电影看完了,又没什么事做,还有三小时,钟荧决定早点做饭算了,总不能就这么大眼瞪小眼地等着到12点。
江元亭自觉地跟进厨房帮忙打下手。
在蹭了无数顿饭以后,他对于怎么洗菜怎么削皮,如今有了十分丰富的经验,甚至已经可以在钟荧的监督下,成功地做出西红柿炒鸡蛋这种很简单的菜。
“对了江老师,有个问题我一直忘了问你。”
餐桌上,钟荧突然想起很久之前的疑问。
江元亭抬起眼,微笑看着她:“你说。”
“你当初不是说,这房子是用来做工作室的吗,但是布置和装修完全不像啊,而且为什么一买还是两套连在一起的啊?”
“我还想过,你什么时候才会问我这个问题呢。”江元亭放下筷子,笑着说道,“其实这房子不是我买的,前些年做生意的时候,有个合伙人破产,欠了公司上千万,拿不出那么多钱,只好把他名下这两套房子抵给我。”
钟荧惊讶:“可是,这两套加起来也不够吧?”
“是还差一点,不过不要紧,没有多少钱了。”
“我还以为你是想等升值呢.....”钟荧恍然大悟,“那工作室呢?”
江元亭道:“唔......最初的确是有这个想法,但后来懒得折腾,就一直放着了,也幸好我没有重装,不然,可就等不到你住进来了。”

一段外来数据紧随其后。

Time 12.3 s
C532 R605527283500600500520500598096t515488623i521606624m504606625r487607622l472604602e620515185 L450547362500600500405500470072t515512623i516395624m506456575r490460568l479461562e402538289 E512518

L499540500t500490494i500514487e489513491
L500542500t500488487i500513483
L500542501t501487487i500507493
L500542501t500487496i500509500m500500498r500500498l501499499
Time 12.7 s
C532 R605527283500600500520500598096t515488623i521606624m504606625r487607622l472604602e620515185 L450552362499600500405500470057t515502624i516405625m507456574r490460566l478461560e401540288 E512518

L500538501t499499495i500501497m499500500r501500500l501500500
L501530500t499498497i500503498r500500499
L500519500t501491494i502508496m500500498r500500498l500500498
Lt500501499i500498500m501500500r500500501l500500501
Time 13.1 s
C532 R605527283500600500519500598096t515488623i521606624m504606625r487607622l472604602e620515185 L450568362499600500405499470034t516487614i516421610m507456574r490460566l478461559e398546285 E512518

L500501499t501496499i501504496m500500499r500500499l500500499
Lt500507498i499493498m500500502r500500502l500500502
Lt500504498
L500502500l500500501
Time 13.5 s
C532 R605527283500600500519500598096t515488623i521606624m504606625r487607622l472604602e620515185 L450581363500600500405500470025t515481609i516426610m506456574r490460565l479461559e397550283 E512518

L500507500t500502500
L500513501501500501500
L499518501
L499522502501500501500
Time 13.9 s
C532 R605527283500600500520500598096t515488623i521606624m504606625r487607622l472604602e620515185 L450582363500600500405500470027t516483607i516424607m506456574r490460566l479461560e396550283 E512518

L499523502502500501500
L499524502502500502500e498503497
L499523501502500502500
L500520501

“咳咳咳咳——”钟荧冷不丁被口水呛住,她感觉自己突然就有些不敢看江老师,只能避着他的眼睛,含糊说了句,“咱们先吃饭吧,要凉了。”
江元亭见状,只是意味不明地笑了笑,没有再说什么。
饭后,江元亭很自觉地把所有碗筷扔进洗碗机,然后拿了擦桌子扫地,钟荧瘫在沙发上消食,一动都不想动。
所有家务收拾结束,江元亭看了下手表,刚过11点。
略一思忖,他突然笑着问道:“要不要跟我去一个地方?”
钟荧好奇看过来:“什么地方?”
江元亭不明说,只是神神秘秘道:“一个很适合跨年的地方。”
钟荧以为是中心广场之类的,想了想那边肯定有跨年活动,人多热闹,自己明天也没什么事,可以睡个懒觉,便同意了跟他出去。
“穿暖和点,我回去换衣服开车。”扔下这句,江元亭就回了隔壁。
大冬天半夜出门,钟荧羽绒服帽子手套围巾一个不落,被只有一件黑色高领羊绒衫和军绿色毛呢长外套的江元亭对比得就像一个圆滚滚的球。
看见他眼里清晰的笑意,钟荧振振有词地解释:“外面这么冷,不多穿一点,半夜刮起大风来怎么办。”